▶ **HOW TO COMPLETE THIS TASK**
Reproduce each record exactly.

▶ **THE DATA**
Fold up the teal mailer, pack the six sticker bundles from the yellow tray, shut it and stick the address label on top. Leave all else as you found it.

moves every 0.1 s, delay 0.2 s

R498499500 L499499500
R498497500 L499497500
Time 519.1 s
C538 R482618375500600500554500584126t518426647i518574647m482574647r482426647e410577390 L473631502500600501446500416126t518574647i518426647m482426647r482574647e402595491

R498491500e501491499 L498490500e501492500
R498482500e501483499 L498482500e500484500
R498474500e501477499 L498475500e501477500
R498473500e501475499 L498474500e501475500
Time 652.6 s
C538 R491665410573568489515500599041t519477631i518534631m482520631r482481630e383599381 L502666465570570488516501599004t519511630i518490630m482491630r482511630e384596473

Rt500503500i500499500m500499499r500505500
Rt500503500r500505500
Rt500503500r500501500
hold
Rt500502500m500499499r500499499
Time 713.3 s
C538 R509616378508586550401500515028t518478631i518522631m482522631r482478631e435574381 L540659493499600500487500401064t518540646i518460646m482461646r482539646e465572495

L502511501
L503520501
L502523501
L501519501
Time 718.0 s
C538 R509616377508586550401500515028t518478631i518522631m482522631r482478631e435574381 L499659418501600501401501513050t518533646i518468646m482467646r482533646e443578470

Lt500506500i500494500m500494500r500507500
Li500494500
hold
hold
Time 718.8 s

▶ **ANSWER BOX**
Fold up the teal mailer, pack the six sticker bundles from the yellow tray, shut it and stick the address label on top. Leave all else as you found it.

moves every 0.1 s, delay 0.2 s

R498499500 L499499500
R498497500 L499497500
Time 519.1 s
C538 R482618375500600500554500584126t518426647i518574647m482574647r482426647e410577390 L473631502500600501446500416126t518574647i518426647m482426647r482574647e402595491

R498491500e501491499 L498490500e501492500
R498482500e501483499 L498482500e500484500
R498474500e501477499 L498475500e501477500
R498473500e501475499 L498474500e501475500
Time 652.6 s
C538 R491665410573568489515500599041t519477631i518534631m482520631r482481630e383599381 L502666465570570488516501599004t519511630i518490630m482491630r482511630e384596473

Rt500503500i500499500m500499499r500505500
Rt500503500r500505500
Rt500503500r500501500
hold
Rt500502500m500499499r500499499
Time 713.3 s
C538 R509616378508586550401500515028t518478631i518522631m482522631r482478631e435574381 L540659493499600500487500401064t518540646i518460646m482461646r482539646e465572495

L502511501
L503520501
L502523501
L501519501
Time 718.0 s
C538 R509616377508586550401500515028t518478631i518522631m482522631r482478631e435574381 L499659418501600501401501513050t518533646i518468646m482467646r482533646e443578470

Lt500506500i500494500m500494500r500507500
Li500494500
hold
hold
Time 718.8 s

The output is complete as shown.